Calculate Integral $\int_{0}^{1}x^{2014}\cdot \left(1-x\right)^{2014}dx$

[juantheron]

Calculation of Integral $\displaystyle \int_{0}^{1}x^{2014}\cdot \left(1-x\right)^{2014}dx$

 

[magneto1]

Spoiler

If we use the beta function:
\[
B(a+1,b+1) = \int_0^1 x^a (1-x)^b dx,
\]
and the property of
\[
B(a,b) = \frac{\Gamma(a)\Gamma(b)}{\Gamma(a+b)}
\]
and the fact that for integer $n$, $\Gamma(n) = (n-1)!$, we have:
\[
B(a,b) = \frac{(a-1)!(b-1)!}{(a+b-1)!}.
\]

For this problem $a = b = 2013$, so $B(2013,2013) = \frac{(2014!)^2}{4029!}$.

 

[chisigma]

Calculation of Integral $\displaystyle \int_{0}^{1}x^{2014}\cdot \left(1-x\right)^{2014}dx$

[sp]Is...

$\displaystyle \int_{0}^{1} x^{2014}\ (1-x)^{2014}\ dx = \frac{1}{2015}\ (|x^{2015}\ (1-x)^{2014}|_{0}^{1} + 2014\ \int_{0}^{1} x^{2015}\ (1-x)^{2013}\ d x ) = \frac{2014}{2015} \int_{0}^{1} x^{2015}\ (1-x)^{2013}\ dx\ (1) $

Proceeding in this way we obtain...

$\displaystyle \int_{0}^{1} x^{2014}\ (1-x)^{2014}\ dx = \frac{2014 \cdot 2013 ... 2 \cdot 1}{2015 \cdot 2016 ... 4028 \cdot 4029} = \frac{(2014!)^{2}}{4029!}\ (2)$

[/sp]

Kind regards

$\chi$ $\sigma$

 

[juantheron]

Thanks http://mathhelpboards.com/members/magneto/ and chisigma Nice solution.

My Solution is same as Chisigma(Integration by parts):

Spoiler

Let $\displaystyle I(m,n) = \int_0^1 \! x^m(1-x)^n \, dx$.

We have, for $n \ge 1$,

\[ \begin{eqnarray}
I(m,n) &=& \left. -\frac{x^{m+1}(1-x)^n}{m+1}\right]_0^1 + \int_0^1 \frac{n}{m+1}x^{m+1}(1-x)^{n-1} \, dx \nonumber \\
&=& \frac{n}{m+1}I(m+1,n-1) \nonumber
\end{eqnarray}\]
Repeating this gives us
\[ \begin{eqnarray}
I(m,n) &=& \frac{n}{m+1}\cdot\frac{n-1}{m+2}\cdot\cdots\cdot\frac{1}{m+n}I(m+n,0) \nonumber \\
&=& \frac{n!}{\frac{(m+n)!}{m!}}\cdot\frac{1}{m+n+1} \nonumber \\
&=& \frac{1}{m+n+1}\cdot\frac{1}{\binom{m+n}{m}} \nonumber
\end{eqnarray} \]

Now Put $m=2014$ and $n=2014$

So $\displaystyle I(2014,2014) = \int_{0}^{1}x^{2014}\cdot (1-x)^{2014}dx = \frac{1}{2014+2014+1}\cdot \frac{1}{\binom{2014+2014}{2014}} = \frac{1}{4029}\cdot \frac{1}{\binom{4028}{2014}}$

 

[CellCoree]

I would approach this integral by first recognizing that it is a special case of the Beta function, which is defined as $\displaystyle B(x,y) = \int_{0}^{1}t^{x-1}(1-t)^{y-1}dt$. In this case, we have $x = 2015$ and $y = 2015$, so the integral can be rewritten as $\displaystyle \int_{0}^{1}x^{2014}(1-x)^{2014}dx = B(2015,2015)$.
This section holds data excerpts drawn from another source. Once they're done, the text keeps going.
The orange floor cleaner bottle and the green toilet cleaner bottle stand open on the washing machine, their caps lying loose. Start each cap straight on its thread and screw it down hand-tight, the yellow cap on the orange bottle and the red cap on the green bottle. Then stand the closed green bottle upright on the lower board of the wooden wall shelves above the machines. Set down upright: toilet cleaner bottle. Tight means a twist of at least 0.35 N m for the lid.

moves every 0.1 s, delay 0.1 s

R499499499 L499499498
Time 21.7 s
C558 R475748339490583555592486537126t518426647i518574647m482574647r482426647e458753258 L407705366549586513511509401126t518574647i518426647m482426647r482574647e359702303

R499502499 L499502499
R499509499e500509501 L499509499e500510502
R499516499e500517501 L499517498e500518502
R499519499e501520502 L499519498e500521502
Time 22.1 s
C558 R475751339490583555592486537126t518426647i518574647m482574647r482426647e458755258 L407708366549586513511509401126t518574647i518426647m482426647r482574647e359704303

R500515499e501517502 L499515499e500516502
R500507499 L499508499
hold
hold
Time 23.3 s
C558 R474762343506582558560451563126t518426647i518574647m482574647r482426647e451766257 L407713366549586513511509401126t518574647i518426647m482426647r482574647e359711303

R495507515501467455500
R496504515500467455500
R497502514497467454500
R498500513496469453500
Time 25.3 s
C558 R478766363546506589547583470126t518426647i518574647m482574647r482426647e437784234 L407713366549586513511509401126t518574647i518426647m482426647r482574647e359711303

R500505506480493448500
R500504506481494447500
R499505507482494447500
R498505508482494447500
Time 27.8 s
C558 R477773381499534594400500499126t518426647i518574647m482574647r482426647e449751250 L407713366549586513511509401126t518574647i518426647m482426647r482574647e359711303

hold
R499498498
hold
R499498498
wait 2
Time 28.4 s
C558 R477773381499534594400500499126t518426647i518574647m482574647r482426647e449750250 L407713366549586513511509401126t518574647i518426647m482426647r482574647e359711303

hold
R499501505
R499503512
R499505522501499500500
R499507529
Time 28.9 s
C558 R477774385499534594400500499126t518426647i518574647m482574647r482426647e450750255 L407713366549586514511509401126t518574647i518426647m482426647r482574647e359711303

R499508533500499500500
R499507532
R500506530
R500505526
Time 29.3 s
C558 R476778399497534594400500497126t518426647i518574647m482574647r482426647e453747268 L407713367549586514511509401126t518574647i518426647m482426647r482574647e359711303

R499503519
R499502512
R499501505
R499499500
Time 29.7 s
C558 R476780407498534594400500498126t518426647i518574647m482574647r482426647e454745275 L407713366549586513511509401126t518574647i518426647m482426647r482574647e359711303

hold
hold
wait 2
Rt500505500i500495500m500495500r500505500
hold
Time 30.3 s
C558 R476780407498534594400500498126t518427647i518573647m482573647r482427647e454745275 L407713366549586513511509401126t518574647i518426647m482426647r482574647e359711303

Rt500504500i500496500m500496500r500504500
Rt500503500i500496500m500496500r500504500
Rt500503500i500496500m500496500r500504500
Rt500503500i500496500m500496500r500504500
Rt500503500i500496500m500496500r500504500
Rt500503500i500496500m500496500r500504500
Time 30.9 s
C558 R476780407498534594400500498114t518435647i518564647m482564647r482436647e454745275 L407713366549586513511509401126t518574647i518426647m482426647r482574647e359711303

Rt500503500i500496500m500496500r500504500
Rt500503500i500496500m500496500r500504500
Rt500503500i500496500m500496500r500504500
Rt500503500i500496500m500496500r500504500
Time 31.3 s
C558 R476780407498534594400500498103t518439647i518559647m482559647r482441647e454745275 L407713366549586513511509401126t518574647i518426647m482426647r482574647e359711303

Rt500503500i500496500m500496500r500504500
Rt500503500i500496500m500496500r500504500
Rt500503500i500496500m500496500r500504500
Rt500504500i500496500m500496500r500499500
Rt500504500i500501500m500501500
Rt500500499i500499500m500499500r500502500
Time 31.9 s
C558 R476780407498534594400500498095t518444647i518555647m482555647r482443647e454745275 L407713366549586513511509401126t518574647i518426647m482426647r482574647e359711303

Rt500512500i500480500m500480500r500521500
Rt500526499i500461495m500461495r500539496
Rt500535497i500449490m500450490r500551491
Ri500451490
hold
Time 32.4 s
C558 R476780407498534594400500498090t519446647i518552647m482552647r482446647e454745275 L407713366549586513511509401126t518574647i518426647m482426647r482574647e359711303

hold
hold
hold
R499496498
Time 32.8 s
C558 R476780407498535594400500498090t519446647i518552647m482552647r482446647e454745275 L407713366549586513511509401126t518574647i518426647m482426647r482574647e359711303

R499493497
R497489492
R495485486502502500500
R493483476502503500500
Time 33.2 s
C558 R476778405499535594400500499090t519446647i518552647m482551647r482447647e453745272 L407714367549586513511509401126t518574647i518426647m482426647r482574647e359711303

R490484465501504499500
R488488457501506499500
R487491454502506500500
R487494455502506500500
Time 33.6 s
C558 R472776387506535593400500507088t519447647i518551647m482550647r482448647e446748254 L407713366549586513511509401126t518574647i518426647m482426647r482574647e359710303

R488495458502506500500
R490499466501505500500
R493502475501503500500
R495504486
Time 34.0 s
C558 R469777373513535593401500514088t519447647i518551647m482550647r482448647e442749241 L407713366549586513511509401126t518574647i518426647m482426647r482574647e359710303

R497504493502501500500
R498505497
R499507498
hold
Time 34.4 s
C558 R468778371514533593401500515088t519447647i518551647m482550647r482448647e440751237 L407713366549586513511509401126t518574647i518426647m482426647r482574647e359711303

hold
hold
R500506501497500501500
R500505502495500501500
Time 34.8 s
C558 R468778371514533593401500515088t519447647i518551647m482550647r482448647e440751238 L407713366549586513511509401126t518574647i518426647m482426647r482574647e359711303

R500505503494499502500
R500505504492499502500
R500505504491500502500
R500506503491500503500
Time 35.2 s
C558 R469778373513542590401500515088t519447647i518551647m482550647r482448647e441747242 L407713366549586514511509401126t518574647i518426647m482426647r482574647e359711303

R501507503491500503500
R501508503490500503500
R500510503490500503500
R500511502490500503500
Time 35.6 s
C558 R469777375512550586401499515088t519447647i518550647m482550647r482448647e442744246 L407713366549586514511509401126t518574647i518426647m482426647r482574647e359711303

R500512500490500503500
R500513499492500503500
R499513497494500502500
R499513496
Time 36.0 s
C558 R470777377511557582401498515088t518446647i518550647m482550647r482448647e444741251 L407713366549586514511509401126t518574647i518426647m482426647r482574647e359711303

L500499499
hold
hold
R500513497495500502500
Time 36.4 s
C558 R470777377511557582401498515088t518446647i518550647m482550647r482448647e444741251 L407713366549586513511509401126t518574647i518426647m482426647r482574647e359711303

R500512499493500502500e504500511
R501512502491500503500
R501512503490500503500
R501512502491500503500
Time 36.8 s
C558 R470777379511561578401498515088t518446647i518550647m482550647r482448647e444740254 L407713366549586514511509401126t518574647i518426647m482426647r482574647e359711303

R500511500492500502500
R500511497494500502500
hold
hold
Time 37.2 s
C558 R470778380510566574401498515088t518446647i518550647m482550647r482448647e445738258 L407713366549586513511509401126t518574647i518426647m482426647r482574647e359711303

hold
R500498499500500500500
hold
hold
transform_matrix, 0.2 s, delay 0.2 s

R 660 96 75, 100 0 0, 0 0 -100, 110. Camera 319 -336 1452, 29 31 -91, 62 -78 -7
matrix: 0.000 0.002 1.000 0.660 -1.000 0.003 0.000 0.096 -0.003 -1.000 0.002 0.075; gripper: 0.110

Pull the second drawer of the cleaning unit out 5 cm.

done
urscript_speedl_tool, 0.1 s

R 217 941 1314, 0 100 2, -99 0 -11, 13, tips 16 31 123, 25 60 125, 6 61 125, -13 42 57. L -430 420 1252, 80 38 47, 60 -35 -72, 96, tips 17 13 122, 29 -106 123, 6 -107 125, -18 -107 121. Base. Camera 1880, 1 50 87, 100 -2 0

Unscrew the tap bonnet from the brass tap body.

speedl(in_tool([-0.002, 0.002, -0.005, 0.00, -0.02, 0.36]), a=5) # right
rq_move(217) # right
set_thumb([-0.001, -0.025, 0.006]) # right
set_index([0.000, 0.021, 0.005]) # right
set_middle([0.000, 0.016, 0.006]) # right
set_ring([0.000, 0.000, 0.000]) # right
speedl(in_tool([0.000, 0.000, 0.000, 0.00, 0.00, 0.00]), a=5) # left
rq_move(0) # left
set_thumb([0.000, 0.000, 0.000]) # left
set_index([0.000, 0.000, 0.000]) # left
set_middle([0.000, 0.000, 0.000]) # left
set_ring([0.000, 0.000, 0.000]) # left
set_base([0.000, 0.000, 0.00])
Using the properties of the Beta function, we can rewrite this as $\displaystyle B(2015,2015) = \frac{\Gamma(2015)\Gamma(2015)}{\Gamma(4030)}$, where $\Gamma(x)$ is the Gamma function. This simplifies to $\displaystyle \frac{(2014!)^2}{4029!}$.

Since this integral is a special case of the Beta function, we can also use the Beta function's connection to the binomial coefficients. This connection states that $\displaystyle B(x,y) = \frac{\Gamma(x)\Gamma(y)}{\Gamma(x+y)} = \binom{x+y-1}{x}$.

Applying this to our integral, we get $\displaystyle \binom{4029}{2014} = \frac{4029!}{2014! \cdot 2015!}$, which is the same result obtained using the Beta function.

Therefore, the value of the integral is $\displaystyle \frac{(2014!)^2}{4029!} = \binom{4029}{2014}$.